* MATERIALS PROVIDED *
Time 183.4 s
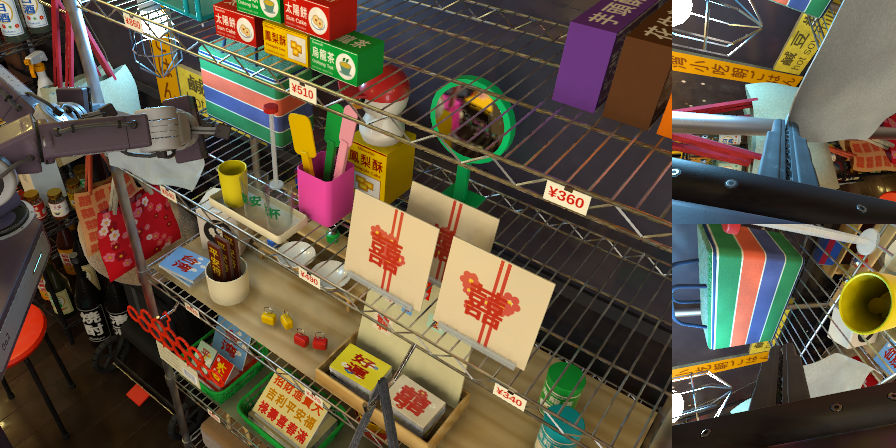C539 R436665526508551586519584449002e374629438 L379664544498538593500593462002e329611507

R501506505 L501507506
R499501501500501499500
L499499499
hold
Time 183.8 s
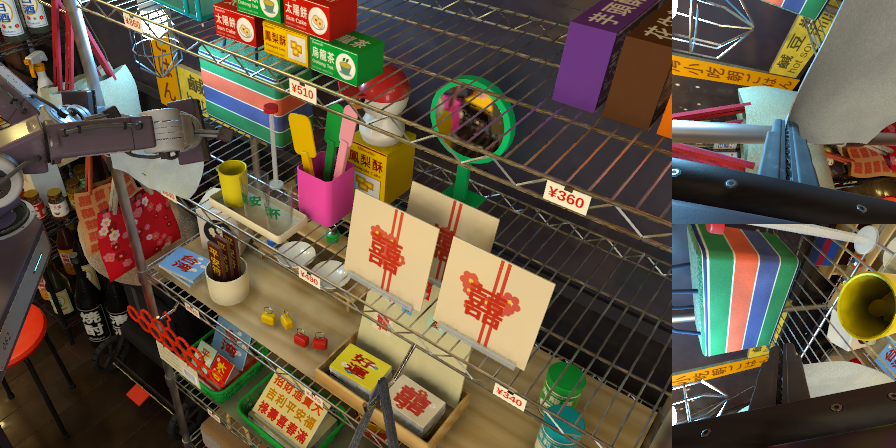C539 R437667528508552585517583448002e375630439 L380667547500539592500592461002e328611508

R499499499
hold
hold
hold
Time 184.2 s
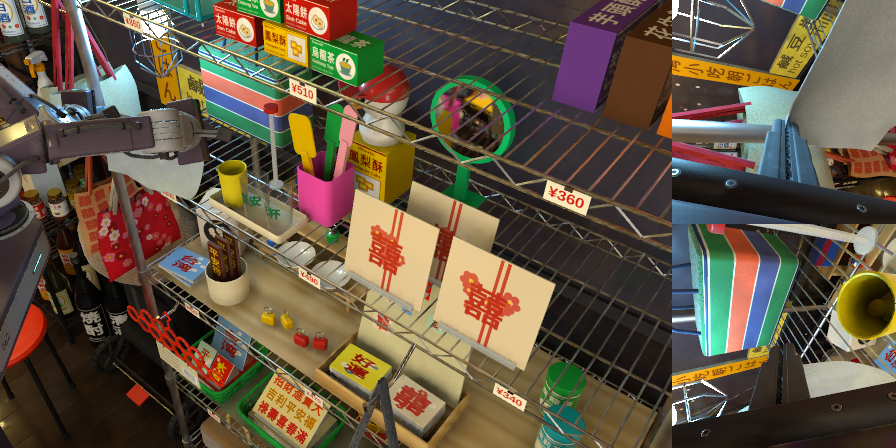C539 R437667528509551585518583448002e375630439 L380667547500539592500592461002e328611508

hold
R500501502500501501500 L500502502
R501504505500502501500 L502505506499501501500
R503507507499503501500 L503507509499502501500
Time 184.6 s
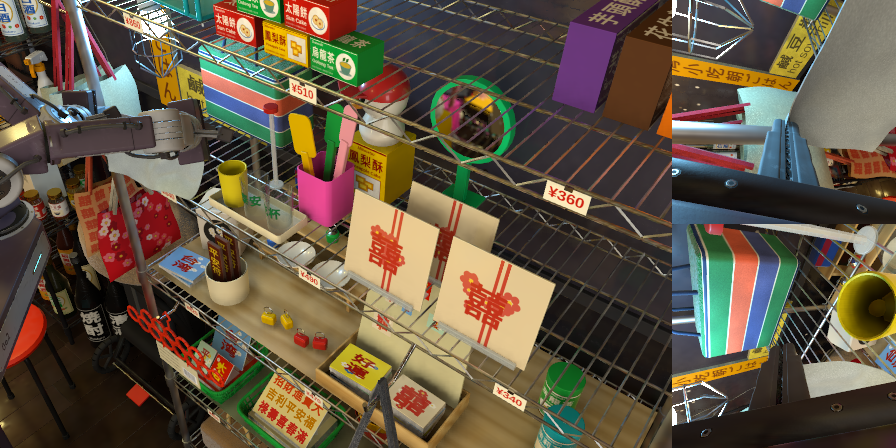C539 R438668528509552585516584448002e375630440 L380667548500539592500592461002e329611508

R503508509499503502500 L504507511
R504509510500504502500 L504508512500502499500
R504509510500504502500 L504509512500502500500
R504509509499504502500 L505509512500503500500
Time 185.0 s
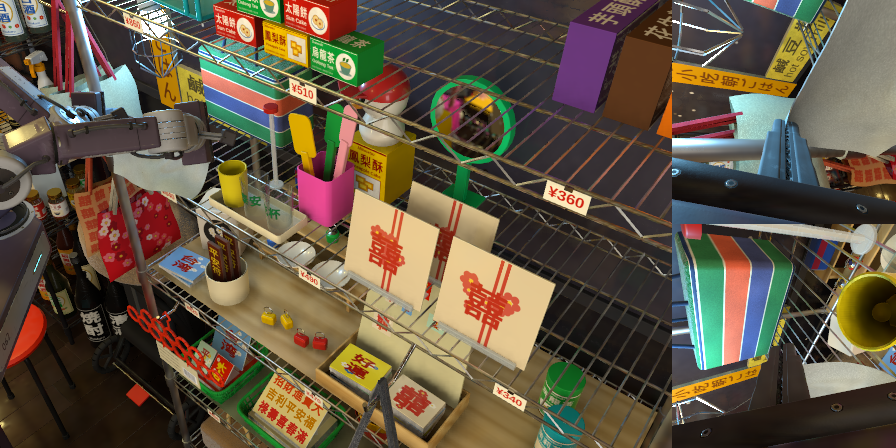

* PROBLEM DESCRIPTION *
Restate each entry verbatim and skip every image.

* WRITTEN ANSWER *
Time 183.4 s
C539 R436665526508551586519584449002e374629438 L379664544498538593500593462002e329611507

R501506505 L501507506
R499501501500501499500
L499499499
hold
Time 183.8 s
C539 R437667528508552585517583448002e375630439 L380667547500539592500592461002e328611508

R499499499
hold
hold
hold
Time 184.2 s
C539 R437667528509551585518583448002e375630439 L380667547500539592500592461002e328611508

hold
R500501502500501501500 L500502502
R501504505500502501500 L502505506499501501500
R503507507499503501500 L503507509499502501500
Time 184.6 s
C539 R438668528509552585516584448002e375630440 L380667548500539592500592461002e329611508

R503508509499503502500 L504507511
R504509510500504502500 L504508512500502499500
R504509510500504502500 L504509512500502500500
R504509509499504502500 L505509512500503500500
Time 185.0 s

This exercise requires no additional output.